Wir sind uns einig, solche Treffen müssen wir wiederholen! Und das waren ja nur 15 von 100 ZRG-R Fahrerinnen und Fahrern! Lasst uns alle diesen Spirit in unsere Teams tragen und alle mitreißen! Die Erkenntnis, dass virtueller Sport tragfähige Freundschaften hervorbringen kann, ist schon etwas sehr Schönes.

Vor diesem Hintergrund blicke ich nun voller Vorfreude auf die neue Saison in der WTRL und darauf, über die Rennen in der WattFabrik berichten zu können!
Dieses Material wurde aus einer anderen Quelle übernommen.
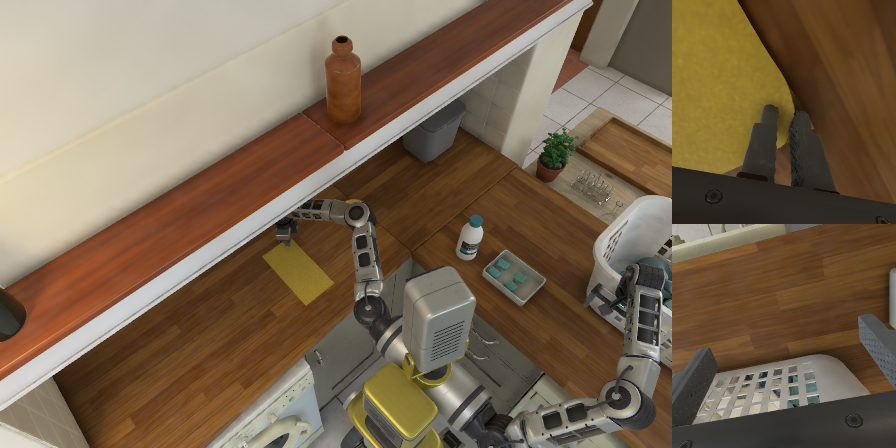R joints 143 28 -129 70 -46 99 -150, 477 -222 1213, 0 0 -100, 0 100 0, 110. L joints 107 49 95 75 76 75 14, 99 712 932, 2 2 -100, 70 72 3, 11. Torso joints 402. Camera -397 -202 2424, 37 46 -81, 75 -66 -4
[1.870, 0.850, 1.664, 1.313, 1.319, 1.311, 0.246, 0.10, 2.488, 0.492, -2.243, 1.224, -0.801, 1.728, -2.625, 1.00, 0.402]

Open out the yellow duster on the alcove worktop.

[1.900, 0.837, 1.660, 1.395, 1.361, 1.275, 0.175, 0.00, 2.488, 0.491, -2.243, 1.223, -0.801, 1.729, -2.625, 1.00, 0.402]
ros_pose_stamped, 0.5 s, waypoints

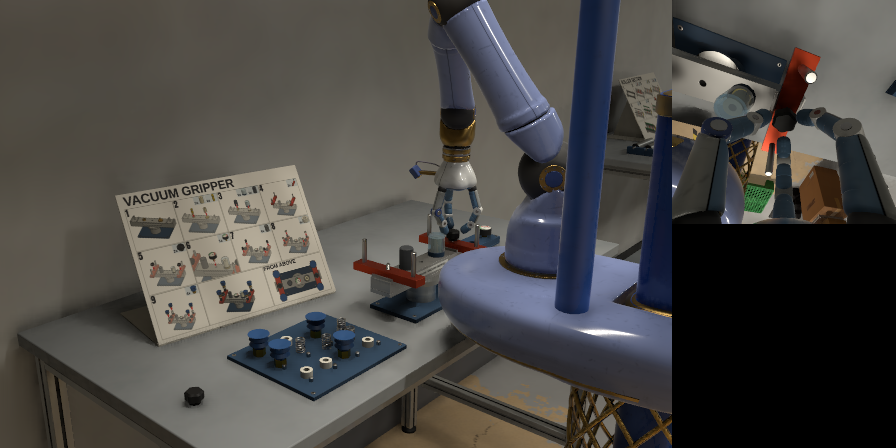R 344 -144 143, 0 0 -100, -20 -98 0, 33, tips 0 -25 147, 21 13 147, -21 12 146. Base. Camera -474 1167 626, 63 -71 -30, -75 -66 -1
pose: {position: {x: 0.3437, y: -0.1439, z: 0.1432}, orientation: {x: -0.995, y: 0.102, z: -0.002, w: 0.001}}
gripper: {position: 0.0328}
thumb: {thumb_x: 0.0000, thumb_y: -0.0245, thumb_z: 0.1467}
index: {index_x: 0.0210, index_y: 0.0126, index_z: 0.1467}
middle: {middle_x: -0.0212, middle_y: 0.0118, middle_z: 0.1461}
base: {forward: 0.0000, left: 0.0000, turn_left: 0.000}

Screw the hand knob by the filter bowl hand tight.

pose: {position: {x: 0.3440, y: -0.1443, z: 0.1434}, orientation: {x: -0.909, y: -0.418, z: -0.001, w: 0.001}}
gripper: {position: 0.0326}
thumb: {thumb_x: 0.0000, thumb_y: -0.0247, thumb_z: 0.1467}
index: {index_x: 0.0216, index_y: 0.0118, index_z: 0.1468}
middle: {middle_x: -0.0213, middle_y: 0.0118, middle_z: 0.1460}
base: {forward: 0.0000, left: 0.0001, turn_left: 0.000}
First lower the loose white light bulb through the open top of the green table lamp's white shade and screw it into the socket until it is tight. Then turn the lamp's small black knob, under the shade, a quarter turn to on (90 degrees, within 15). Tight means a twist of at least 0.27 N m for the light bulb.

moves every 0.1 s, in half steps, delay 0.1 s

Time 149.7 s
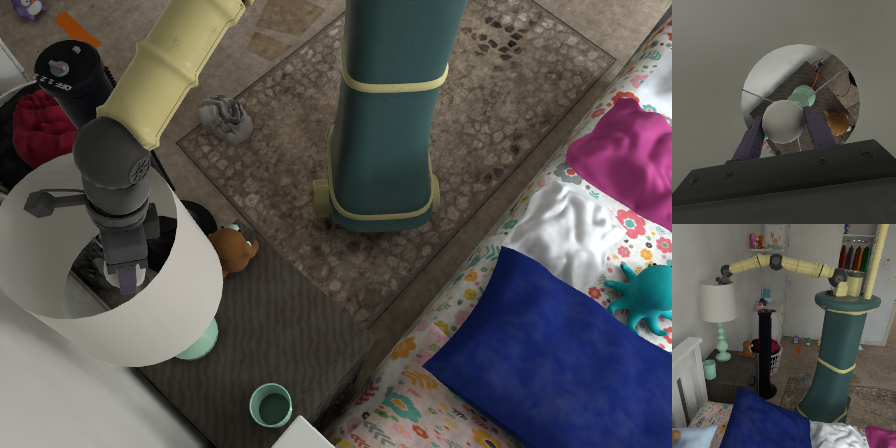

Jede und jeder, die oder der bei ZRG-R mitfährt, sei er schon ein alter Hase, oder ein Neuling, jede und jeder wird in den Genuss dieses außergewöhnlichen Zusammenhalts kommen.

 

 

Carsten Wiepking

Über den Autor Carsten Wiepking

Seit 2010 als Radsportler aktiv, seit 2012 beim RSC Papenburg. Rennerfahrungen wurden seither jährlich bei den Cyclassics in Hamburg gesammelt oder bei Rund um Köln. Größter persönlicher Erfolg ist ein privater Radmarathon, bei dem 2014 an einem Tag in einer Solotour 386km gefahren wurden, um einen Familienrekord des Vaters zu brechen (der allerdings nicht mehr Bestand hat, da muss er noch mal ran und 410km fahren). Seit Sommer 2020 auf Zwift aktiv und von da an sofort Feuer und Flamme für das Online Racing. Platz 2 bei der Falling Leaves Tour im Herbst 2020 und Platz 1 bei der ZRG-CC Series 2021, jeweils in Kategorie C. Seit Februar 2021 Mitglied der ZRG-R Renngemeinschaft und dort in der WTRL Saison #3 aktiv. Durch eine Verletzung zum Zuschauen gezwungen hat er gemeinsam mit Roman „Edelhelfer“ dann im März 2021 die Wattfabrik auf YouTube gegründet und dort seine zweite Leidenschaft im e-Cycling Betrieb gefunden: als Moderator und Motivator Rennen der ZRG Teams kommentieren!